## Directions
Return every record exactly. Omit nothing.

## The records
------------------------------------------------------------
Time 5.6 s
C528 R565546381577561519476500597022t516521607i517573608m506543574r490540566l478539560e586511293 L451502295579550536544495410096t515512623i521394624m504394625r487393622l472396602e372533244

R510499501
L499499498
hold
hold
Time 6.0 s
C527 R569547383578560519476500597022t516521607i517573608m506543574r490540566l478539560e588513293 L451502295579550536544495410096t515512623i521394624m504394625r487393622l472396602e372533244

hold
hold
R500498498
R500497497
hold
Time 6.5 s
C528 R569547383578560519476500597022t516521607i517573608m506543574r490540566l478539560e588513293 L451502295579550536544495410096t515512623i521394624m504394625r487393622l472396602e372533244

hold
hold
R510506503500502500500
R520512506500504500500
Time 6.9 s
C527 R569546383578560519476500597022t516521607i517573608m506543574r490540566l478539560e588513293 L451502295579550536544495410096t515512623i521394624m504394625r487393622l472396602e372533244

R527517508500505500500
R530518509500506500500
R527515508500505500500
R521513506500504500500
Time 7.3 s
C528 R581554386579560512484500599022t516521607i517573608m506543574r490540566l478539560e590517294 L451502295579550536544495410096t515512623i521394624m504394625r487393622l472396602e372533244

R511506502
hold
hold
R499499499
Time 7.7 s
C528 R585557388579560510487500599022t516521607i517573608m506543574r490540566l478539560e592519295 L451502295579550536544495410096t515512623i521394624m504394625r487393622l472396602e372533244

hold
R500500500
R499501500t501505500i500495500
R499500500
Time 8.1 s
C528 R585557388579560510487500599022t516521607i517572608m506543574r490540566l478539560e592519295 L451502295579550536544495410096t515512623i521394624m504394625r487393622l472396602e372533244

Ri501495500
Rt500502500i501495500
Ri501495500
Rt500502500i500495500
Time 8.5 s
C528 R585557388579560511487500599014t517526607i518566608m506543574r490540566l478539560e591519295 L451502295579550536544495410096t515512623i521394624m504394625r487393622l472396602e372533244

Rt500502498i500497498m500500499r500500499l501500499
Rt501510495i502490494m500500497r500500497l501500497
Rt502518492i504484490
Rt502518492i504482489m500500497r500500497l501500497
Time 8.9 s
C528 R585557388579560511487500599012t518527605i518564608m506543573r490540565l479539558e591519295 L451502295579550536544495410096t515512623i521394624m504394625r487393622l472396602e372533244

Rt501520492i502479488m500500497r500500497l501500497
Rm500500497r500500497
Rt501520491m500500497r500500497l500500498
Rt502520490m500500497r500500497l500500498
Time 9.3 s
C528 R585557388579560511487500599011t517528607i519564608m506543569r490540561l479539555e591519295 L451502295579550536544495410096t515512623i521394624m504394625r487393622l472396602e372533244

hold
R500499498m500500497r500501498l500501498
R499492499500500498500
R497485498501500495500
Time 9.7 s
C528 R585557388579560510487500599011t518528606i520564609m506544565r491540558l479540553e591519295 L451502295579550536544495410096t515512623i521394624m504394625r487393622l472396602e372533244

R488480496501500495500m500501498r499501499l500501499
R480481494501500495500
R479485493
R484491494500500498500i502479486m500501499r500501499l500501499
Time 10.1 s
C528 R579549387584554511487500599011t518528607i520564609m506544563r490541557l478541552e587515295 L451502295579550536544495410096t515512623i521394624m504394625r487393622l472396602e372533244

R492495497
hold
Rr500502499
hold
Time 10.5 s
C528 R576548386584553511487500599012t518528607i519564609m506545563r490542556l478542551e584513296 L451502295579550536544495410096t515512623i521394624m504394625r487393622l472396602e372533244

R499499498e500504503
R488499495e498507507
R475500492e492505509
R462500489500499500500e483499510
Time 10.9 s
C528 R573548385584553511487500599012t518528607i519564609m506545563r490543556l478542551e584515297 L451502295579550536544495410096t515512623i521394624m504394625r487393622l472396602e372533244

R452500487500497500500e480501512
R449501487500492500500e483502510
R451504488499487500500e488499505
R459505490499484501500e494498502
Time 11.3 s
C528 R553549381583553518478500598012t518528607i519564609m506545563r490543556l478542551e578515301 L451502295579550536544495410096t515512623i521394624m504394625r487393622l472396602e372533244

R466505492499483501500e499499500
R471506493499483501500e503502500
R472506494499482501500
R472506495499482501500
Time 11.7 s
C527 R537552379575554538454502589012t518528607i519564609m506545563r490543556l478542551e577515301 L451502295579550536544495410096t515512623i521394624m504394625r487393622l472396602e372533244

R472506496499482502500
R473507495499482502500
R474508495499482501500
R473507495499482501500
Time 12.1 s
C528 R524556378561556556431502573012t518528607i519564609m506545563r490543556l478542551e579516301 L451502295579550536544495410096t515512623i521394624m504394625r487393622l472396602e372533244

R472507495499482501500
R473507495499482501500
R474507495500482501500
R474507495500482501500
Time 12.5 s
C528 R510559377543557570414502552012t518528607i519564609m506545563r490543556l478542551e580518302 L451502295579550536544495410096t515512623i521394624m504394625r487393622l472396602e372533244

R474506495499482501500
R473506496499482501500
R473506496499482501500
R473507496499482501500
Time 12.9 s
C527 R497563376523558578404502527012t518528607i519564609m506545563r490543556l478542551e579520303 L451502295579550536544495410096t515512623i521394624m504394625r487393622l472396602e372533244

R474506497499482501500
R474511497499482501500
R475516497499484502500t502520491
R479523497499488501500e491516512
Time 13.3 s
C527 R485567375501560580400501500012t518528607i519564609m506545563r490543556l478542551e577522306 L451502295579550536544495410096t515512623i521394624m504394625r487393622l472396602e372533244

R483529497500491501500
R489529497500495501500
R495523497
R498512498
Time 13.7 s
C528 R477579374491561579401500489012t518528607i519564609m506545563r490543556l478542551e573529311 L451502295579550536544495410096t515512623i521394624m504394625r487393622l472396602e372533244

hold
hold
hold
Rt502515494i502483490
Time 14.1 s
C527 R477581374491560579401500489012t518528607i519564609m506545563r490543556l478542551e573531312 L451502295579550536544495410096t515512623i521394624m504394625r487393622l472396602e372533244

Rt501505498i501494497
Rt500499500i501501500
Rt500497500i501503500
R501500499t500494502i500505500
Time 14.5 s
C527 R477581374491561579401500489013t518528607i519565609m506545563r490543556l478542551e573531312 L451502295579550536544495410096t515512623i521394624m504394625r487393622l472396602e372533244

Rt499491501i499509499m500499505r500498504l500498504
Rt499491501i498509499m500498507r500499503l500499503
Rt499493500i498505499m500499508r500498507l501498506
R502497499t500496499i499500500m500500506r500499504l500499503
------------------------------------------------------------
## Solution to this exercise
Time 5.6 s
C528 R565546381577561519476500597022t516521607i517573608m506543574r490540566l478539560e586511293 L451502295579550536544495410096t515512623i521394624m504394625r487393622l472396602e372533244

R510499501
L499499498
hold
hold
Time 6.0 s
C527 R569547383578560519476500597022t516521607i517573608m506543574r490540566l478539560e588513293 L451502295579550536544495410096t515512623i521394624m504394625r487393622l472396602e372533244

hold
hold
R500498498
R500497497
hold
Time 6.5 s
C528 R569547383578560519476500597022t516521607i517573608m506543574r490540566l478539560e588513293 L451502295579550536544495410096t515512623i521394624m504394625r487393622l472396602e372533244

hold
hold
R510506503500502500500
R520512506500504500500
Time 6.9 s
C527 R569546383578560519476500597022t516521607i517573608m506543574r490540566l478539560e588513293 L451502295579550536544495410096t515512623i521394624m504394625r487393622l472396602e372533244

R527517508500505500500
R530518509500506500500
R527515508500505500500
R521513506500504500500
Time 7.3 s
C528 R581554386579560512484500599022t516521607i517573608m506543574r490540566l478539560e590517294 L451502295579550536544495410096t515512623i521394624m504394625r487393622l472396602e372533244

R511506502
hold
hold
R499499499
Time 7.7 s
C528 R585557388579560510487500599022t516521607i517573608m506543574r490540566l478539560e592519295 L451502295579550536544495410096t515512623i521394624m504394625r487393622l472396602e372533244

hold
R500500500
R499501500t501505500i500495500
R499500500
Time 8.1 s
C528 R585557388579560510487500599022t516521607i517572608m506543574r490540566l478539560e592519295 L451502295579550536544495410096t515512623i521394624m504394625r487393622l472396602e372533244

Ri501495500
Rt500502500i501495500
Ri501495500
Rt500502500i500495500
Time 8.5 s
C528 R585557388579560511487500599014t517526607i518566608m506543574r490540566l478539560e591519295 L451502295579550536544495410096t515512623i521394624m504394625r487393622l472396602e372533244

Rt500502498i500497498m500500499r500500499l501500499
Rt501510495i502490494m500500497r500500497l501500497
Rt502518492i504484490
Rt502518492i504482489m500500497r500500497l501500497
Time 8.9 s
C528 R585557388579560511487500599012t518527605i518564608m506543573r490540565l479539558e591519295 L451502295579550536544495410096t515512623i521394624m504394625r487393622l472396602e372533244

Rt501520492i502479488m500500497r500500497l501500497
Rm500500497r500500497
Rt501520491m500500497r500500497l500500498
Rt502520490m500500497r500500497l500500498
Time 9.3 s
C528 R585557388579560511487500599011t517528607i519564608m506543569r490540561l479539555e591519295 L451502295579550536544495410096t515512623i521394624m504394625r487393622l472396602e372533244

hold
R500499498m500500497r500501498l500501498
R499492499500500498500
R497485498501500495500
Time 9.7 s
C528 R585557388579560510487500599011t518528606i520564609m506544565r491540558l479540553e591519295 L451502295579550536544495410096t515512623i521394624m504394625r487393622l472396602e372533244

R488480496501500495500m500501498r499501499l500501499
R480481494501500495500
R479485493
R484491494500500498500i502479486m500501499r500501499l500501499
Time 10.1 s
C528 R579549387584554511487500599011t518528607i520564609m506544563r490541557l478541552e587515295 L451502295579550536544495410096t515512623i521394624m504394625r487393622l472396602e372533244

R492495497
hold
Rr500502499
hold
Time 10.5 s
C528 R576548386584553511487500599012t518528607i519564609m506545563r490542556l478542551e584513296 L451502295579550536544495410096t515512623i521394624m504394625r487393622l472396602e372533244

R499499498e500504503
R488499495e498507507
R475500492e492505509
R462500489500499500500e483499510
Time 10.9 s
C528 R573548385584553511487500599012t518528607i519564609m506545563r490543556l478542551e584515297 L451502295579550536544495410096t515512623i521394624m504394625r487393622l472396602e372533244

R452500487500497500500e480501512
R449501487500492500500e483502510
R451504488499487500500e488499505
R459505490499484501500e494498502
Time 11.3 s
C528 R553549381583553518478500598012t518528607i519564609m506545563r490543556l478542551e578515301 L451502295579550536544495410096t515512623i521394624m504394625r487393622l472396602e372533244

R466505492499483501500e499499500
R471506493499483501500e503502500
R472506494499482501500
R472506495499482501500
Time 11.7 s
C527 R537552379575554538454502589012t518528607i519564609m506545563r490543556l478542551e577515301 L451502295579550536544495410096t515512623i521394624m504394625r487393622l472396602e372533244

R472506496499482502500
R473507495499482502500
R474508495499482501500
R473507495499482501500
Time 12.1 s
C528 R524556378561556556431502573012t518528607i519564609m506545563r490543556l478542551e579516301 L451502295579550536544495410096t515512623i521394624m504394625r487393622l472396602e372533244

R472507495499482501500
R473507495499482501500
R474507495500482501500
R474507495500482501500
Time 12.5 s
C528 R510559377543557570414502552012t518528607i519564609m506545563r490543556l478542551e580518302 L451502295579550536544495410096t515512623i521394624m504394625r487393622l472396602e372533244

R474506495499482501500
R473506496499482501500
R473506496499482501500
R473507496499482501500
Time 12.9 s
C527 R497563376523558578404502527012t518528607i519564609m506545563r490543556l478542551e579520303 L451502295579550536544495410096t515512623i521394624m504394625r487393622l472396602e372533244

R474506497499482501500
R474511497499482501500
R475516497499484502500t502520491
R479523497499488501500e491516512
Time 13.3 s
C527 R485567375501560580400501500012t518528607i519564609m506545563r490543556l478542551e577522306 L451502295579550536544495410096t515512623i521394624m504394625r487393622l472396602e372533244

R483529497500491501500
R489529497500495501500
R495523497
R498512498
Time 13.7 s
C528 R477579374491561579401500489012t518528607i519564609m506545563r490543556l478542551e573529311 L451502295579550536544495410096t515512623i521394624m504394625r487393622l472396602e372533244

hold
hold
hold
Rt502515494i502483490
Time 14.1 s
C527 R477581374491560579401500489012t518528607i519564609m506545563r490543556l478542551e573531312 L451502295579550536544495410096t515512623i521394624m504394625r487393622l472396602e372533244

Rt501505498i501494497
Rt500499500i501501500
Rt500497500i501503500
R501500499t500494502i500505500
Time 14.5 s
C527 R477581374491561579401500489013t518528607i519565609m506545563r490543556l478542551e573531312 L451502295579550536544495410096t515512623i521394624m504394625r487393622l472396602e372533244

Rt499491501i499509499m500499505r500498504l500498504
Rt499491501i498509499m500498507r500499503l500499503
Rt499493500i498505499m500499508r500498507l501498506
R502497499t500496499i499500500m500500506r500499504l500499503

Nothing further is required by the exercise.